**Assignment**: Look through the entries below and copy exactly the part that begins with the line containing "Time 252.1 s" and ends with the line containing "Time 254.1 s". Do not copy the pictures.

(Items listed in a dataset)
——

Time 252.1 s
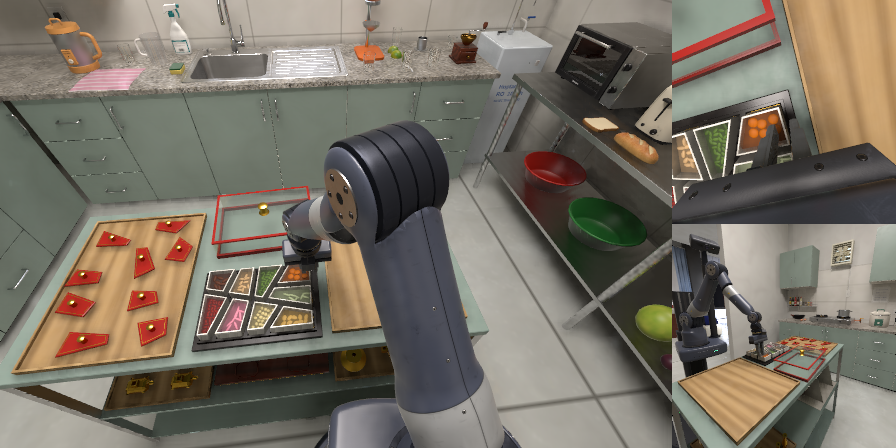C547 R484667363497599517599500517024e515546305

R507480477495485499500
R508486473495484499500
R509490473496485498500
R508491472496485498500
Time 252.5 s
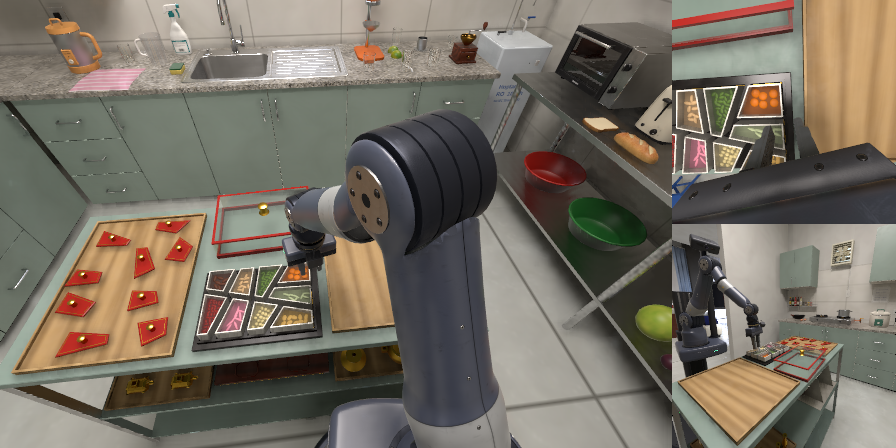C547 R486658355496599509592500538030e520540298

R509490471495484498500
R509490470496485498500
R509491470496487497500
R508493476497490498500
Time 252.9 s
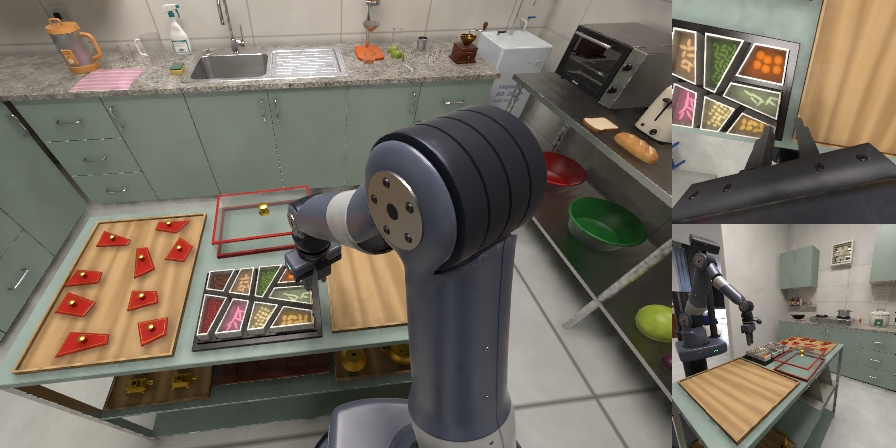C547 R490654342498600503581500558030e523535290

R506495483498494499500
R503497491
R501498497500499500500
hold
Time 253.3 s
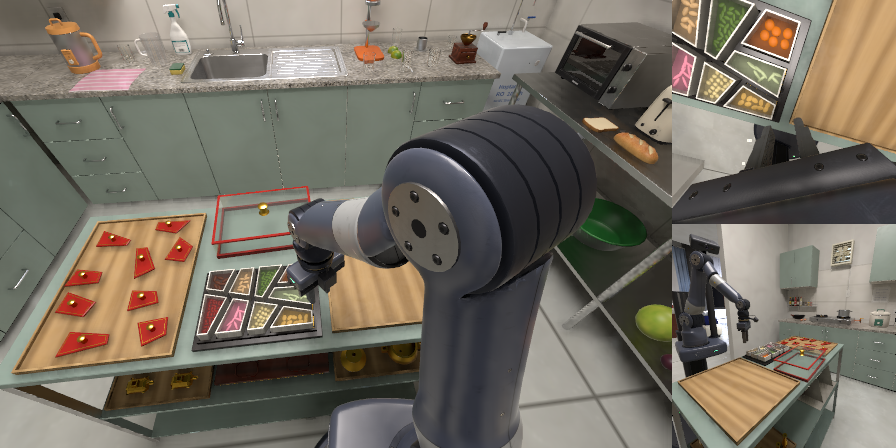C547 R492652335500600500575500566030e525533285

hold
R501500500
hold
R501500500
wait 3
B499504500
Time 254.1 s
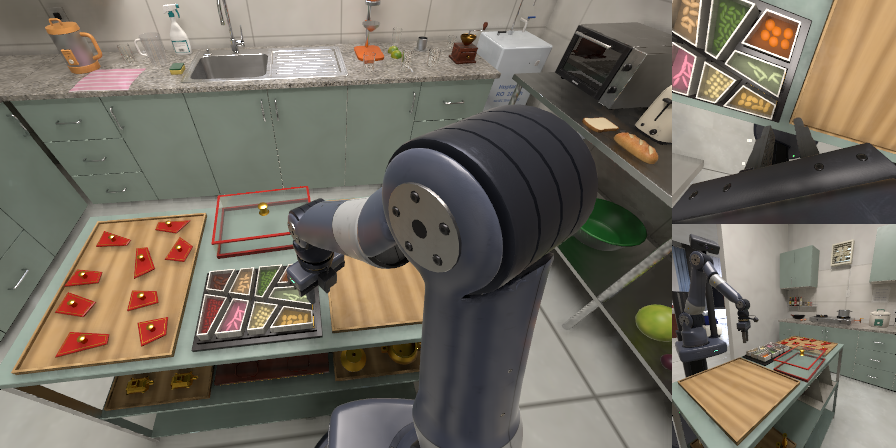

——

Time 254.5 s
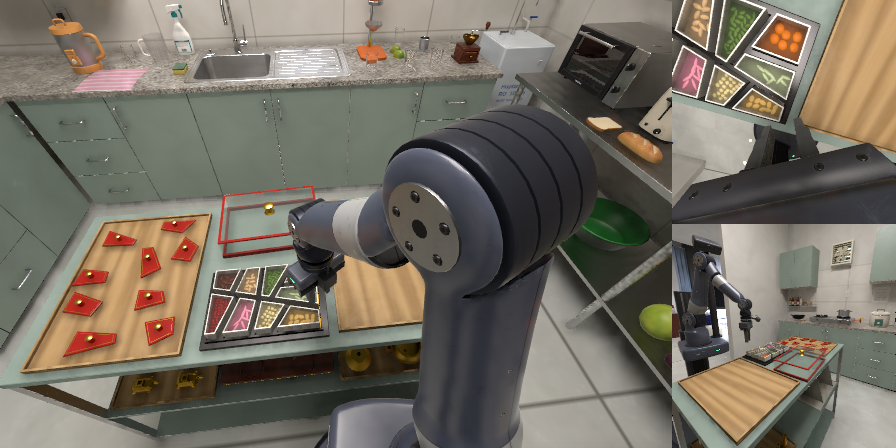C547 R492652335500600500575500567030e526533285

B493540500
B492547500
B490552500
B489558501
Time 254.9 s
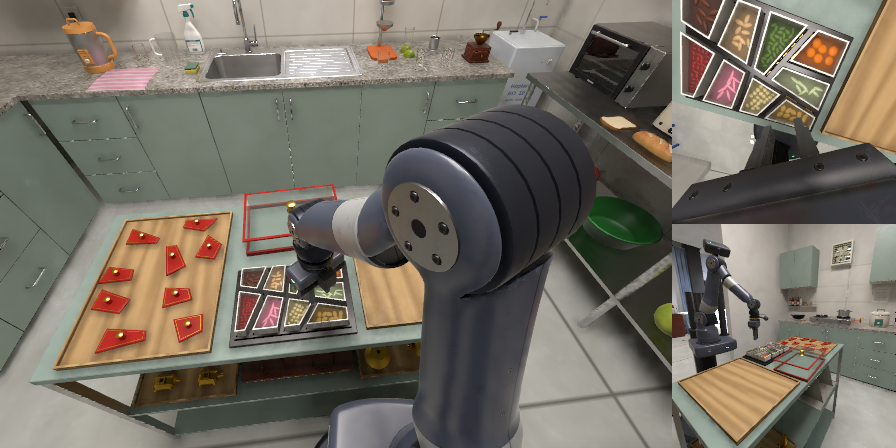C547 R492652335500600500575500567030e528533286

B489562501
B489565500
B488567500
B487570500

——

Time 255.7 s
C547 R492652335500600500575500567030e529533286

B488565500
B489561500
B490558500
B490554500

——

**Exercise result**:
Time 252.1 s
C547 R484667363497599517599500517024e515546305

R507480477495485499500
R508486473495484499500
R509490473496485498500
R508491472496485498500
Time 252.5 s
C547 R486658355496599509592500538030e520540298

R509490471495484498500
R509490470496485498500
R509491470496487497500
R508493476497490498500
Time 252.9 s
C547 R490654342498600503581500558030e523535290

R506495483498494499500
R503497491
R501498497500499500500
hold
Time 253.3 s
C547 R492652335500600500575500566030e525533285

hold
R501500500
hold
R501500500
wait 3
B499504500
Time 254.1 s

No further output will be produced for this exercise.